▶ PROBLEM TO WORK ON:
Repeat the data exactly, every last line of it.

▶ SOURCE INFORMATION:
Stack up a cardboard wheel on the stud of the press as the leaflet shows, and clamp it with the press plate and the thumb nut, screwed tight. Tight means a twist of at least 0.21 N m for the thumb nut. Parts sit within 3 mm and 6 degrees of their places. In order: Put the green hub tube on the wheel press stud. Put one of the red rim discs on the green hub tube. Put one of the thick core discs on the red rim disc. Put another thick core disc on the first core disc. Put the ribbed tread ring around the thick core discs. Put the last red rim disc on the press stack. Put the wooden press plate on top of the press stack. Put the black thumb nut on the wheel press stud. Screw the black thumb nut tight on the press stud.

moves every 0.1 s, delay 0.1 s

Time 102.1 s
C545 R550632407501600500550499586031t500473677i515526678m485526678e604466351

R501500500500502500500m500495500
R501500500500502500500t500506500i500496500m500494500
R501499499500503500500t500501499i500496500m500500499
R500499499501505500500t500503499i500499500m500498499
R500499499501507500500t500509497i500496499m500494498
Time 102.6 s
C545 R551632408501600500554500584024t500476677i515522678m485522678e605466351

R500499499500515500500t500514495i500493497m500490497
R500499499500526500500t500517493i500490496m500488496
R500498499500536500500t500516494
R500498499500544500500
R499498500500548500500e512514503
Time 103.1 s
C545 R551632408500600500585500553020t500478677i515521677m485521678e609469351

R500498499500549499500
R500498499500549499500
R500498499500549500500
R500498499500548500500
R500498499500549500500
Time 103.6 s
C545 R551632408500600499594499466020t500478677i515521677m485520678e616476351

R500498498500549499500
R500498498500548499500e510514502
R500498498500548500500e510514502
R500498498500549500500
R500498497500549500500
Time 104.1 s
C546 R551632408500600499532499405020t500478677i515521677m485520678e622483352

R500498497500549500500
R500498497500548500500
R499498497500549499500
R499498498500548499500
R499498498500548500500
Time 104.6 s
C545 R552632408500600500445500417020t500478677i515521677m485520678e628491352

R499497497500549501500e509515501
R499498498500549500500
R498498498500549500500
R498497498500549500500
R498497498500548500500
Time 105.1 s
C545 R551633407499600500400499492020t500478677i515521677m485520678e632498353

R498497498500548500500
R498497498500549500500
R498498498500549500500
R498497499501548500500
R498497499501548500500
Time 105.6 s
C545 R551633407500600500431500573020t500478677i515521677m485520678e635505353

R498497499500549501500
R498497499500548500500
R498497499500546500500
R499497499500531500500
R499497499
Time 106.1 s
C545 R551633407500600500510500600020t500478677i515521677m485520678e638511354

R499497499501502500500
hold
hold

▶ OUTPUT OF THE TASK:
Stack up a cardboard wheel on the stud of the press as the leaflet shows, and clamp it with the press plate and the thumb nut, screwed tight. Tight means a twist of at least 0.21 N m for the thumb nut. Parts sit within 3 mm and 6 degrees of their places. In order: Put the green hub tube on the wheel press stud. Put one of the red rim discs on the green hub tube. Put one of the thick core discs on the red rim disc. Put another thick core disc on the first core disc. Put the ribbed tread ring around the thick core discs. Put the last red rim disc on the press stack. Put the wooden press plate on top of the press stack. Put the black thumb nut on the wheel press stud. Screw the black thumb nut tight on the press stud.

moves every 0.1 s, delay 0.1 s

Time 102.1 s
C545 R550632407501600500550499586031t500473677i515526678m485526678e604466351

R501500500500502500500m500495500
R501500500500502500500t500506500i500496500m500494500
R501499499500503500500t500501499i500496500m500500499
R500499499501505500500t500503499i500499500m500498499
R500499499501507500500t500509497i500496499m500494498
Time 102.6 s
C545 R551632408501600500554500584024t500476677i515522678m485522678e605466351

R500499499500515500500t500514495i500493497m500490497
R500499499500526500500t500517493i500490496m500488496
R500498499500536500500t500516494
R500498499500544500500
R499498500500548500500e512514503
Time 103.1 s
C545 R551632408500600500585500553020t500478677i515521677m485521678e609469351

R500498499500549499500
R500498499500549499500
R500498499500549500500
R500498499500548500500
R500498499500549500500
Time 103.6 s
C545 R551632408500600499594499466020t500478677i515521677m485520678e616476351

R500498498500549499500
R500498498500548499500e510514502
R500498498500548500500e510514502
R500498498500549500500
R500498497500549500500
Time 104.1 s
C546 R551632408500600499532499405020t500478677i515521677m485520678e622483352

R500498497500549500500
R500498497500548500500
R499498497500549499500
R499498498500548499500
R499498498500548500500
Time 104.6 s
C545 R552632408500600500445500417020t500478677i515521677m485520678e628491352

R499497497500549501500e509515501
R499498498500549500500
R498498498500549500500
R498497498500549500500
R498497498500548500500
Time 105.1 s
C545 R551633407499600500400499492020t500478677i515521677m485520678e632498353

R498497498500548500500
R498497498500549500500
R498498498500549500500
R498497499501548500500
R498497499501548500500
Time 105.6 s
C545 R551633407500600500431500573020t500478677i515521677m485520678e635505353

R498497499500549501500
R498497499500548500500
R498497499500546500500
R499497499500531500500
R499497499
Time 106.1 s
C545 R551633407500600500510500600020t500478677i515521677m485520678e638511354

R499497499501502500500
hold
hold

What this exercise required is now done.